On a vu avec quel mépris le gouvernement sud-africain et les dirigeants de l’ANC et ses alliés ont traité les mineurs qui se sont sacrifiés pour défendre leurs droits les plus élémentaires à des salaires minimums et des conditions de vie et de travail décentes.
C’est par le même mépris que l’ANC vient de traiter neuf partis d’opposition qui ont déposé une motion de censure de principe, sachant qu’elle ne passera pas car il faudrait qu’elle emporte 50% des voix des parlementaires alors que l’ANC occupe les deux tiers des sièges. La motion de censure est motivée, en premier lieu par le massacre de Marikana et le traitement de la question des grèves dans les mines par le gouvernement et le président Jacob Zuma. Sa présentation est tout à fait constitutionnelle et respecte, donc, les règles que la démocratie sud-africaine post-apartheid s’est elle-même fixées. La motion est également motivée par l’incapacité du gouvernement de fournir des livres scolaires dans les provinces du Limpopo et du Cap Est et le scandale de corruption qui en a émergé, par la dégradation de la note de confiance par deux agences majeures, et par « la marée incontrôlable et déferlante » de corruption dans les services publiques.
Aussitôt après le dépôt de la motion par la dirigeante parlementaire du deuxième parti sud africain, la Democratic Alliance d’Helen Zille, figure de la lutte anti-apartheid au même titre que d’autres, députée et maire de la ville du Cap et Premier ministre de la province du Western Cape, l’ANC a déposé une contre-motion réaffirmant sa totale confiance en la direction de Jacob Zuma. Dans un communiqué, l’ANC explique qu’elle est « résolue à rejeter tout stratagème frivole et mesquin de recherche de publicité déguisé en motion à l’Assemblée nationale par quelques partis d’opposition. » Le porte parole de l’ANC à l’Assemblée, Moloto Mothapo, a déclaré que la motion n’était basée sur « aucun fait ou preuve », et, par conséquent, n’était rien d’autre qu’un « acte de diffamation ». « La soi-disant motion de censure contre le Président Jacob Zuma est une opération désespérée, sinon stupide, un coup de publicité par un groupe de leaders de l’opposition qui cherchent à attirer l’attention. Une telle opération serait risible ou rejetée avec un mépris silencieux si elle ne ridiculisait pas cet auguste Parlement », a-t-il déclaré. « Ces partis d’opposition impliqués dans ce stratagème devraient savoir que le pouvoir et le mandat politiques de direction sont obtenus par la voie des urnes, pas à la porte de derrière de l’Assemblée nationale. La tentative d’usurpation du pouvoir du peuple par des motions stupides est vouée à un échec épique. »

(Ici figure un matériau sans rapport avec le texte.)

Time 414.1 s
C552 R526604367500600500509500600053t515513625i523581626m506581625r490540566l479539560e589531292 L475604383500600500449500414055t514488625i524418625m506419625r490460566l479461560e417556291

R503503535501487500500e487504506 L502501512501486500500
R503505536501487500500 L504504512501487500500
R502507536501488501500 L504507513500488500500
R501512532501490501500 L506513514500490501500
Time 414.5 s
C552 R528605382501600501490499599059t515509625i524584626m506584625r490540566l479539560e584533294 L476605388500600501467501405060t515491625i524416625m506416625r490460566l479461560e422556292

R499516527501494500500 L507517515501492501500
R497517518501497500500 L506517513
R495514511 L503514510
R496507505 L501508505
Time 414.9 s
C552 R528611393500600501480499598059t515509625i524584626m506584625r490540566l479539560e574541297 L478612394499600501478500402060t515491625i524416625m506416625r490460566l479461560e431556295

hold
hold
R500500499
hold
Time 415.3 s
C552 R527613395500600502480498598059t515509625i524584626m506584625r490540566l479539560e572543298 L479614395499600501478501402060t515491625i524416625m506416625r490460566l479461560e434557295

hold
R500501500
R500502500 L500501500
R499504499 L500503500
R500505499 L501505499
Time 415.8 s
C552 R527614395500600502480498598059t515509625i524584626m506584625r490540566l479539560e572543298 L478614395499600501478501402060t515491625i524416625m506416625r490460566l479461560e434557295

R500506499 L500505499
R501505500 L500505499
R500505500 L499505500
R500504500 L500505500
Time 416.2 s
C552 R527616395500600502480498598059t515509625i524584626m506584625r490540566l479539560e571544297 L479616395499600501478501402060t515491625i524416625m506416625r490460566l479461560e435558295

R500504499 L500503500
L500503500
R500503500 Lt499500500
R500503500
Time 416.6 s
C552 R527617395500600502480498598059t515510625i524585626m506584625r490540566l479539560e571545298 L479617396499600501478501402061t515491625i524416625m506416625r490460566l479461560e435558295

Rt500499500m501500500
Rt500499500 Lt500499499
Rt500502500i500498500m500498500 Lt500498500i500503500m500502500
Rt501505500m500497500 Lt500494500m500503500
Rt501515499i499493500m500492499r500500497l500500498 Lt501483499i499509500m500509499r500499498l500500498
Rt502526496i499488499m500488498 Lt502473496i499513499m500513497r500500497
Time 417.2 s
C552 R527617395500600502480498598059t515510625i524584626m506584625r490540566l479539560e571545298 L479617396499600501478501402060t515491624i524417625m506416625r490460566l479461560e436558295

De toute évidence, l’ANC veut éviter le débat parlementaire sur ces questions brûlantes qui ont fait, déjà, l’objet de plusieurs rapports, plaintes, grèves et autres manifestations. On imagine mal Nelson Mandela, voire, le précédent président, Thabo Mbeki, ou la précédente Assemblée nationale traiter avec autant de mépris 25% des électeurs. Sur la défensive alors que les enquêtes pour corruption s’accumulent, les dirigeants de l’ANC, les proches de Jacob Zuma particulièrement, semblent perdre leur sang froid et leur sens politique qui a fait l’honneur et la grandeur de cette organisation depuis sa création, il y a cent ans.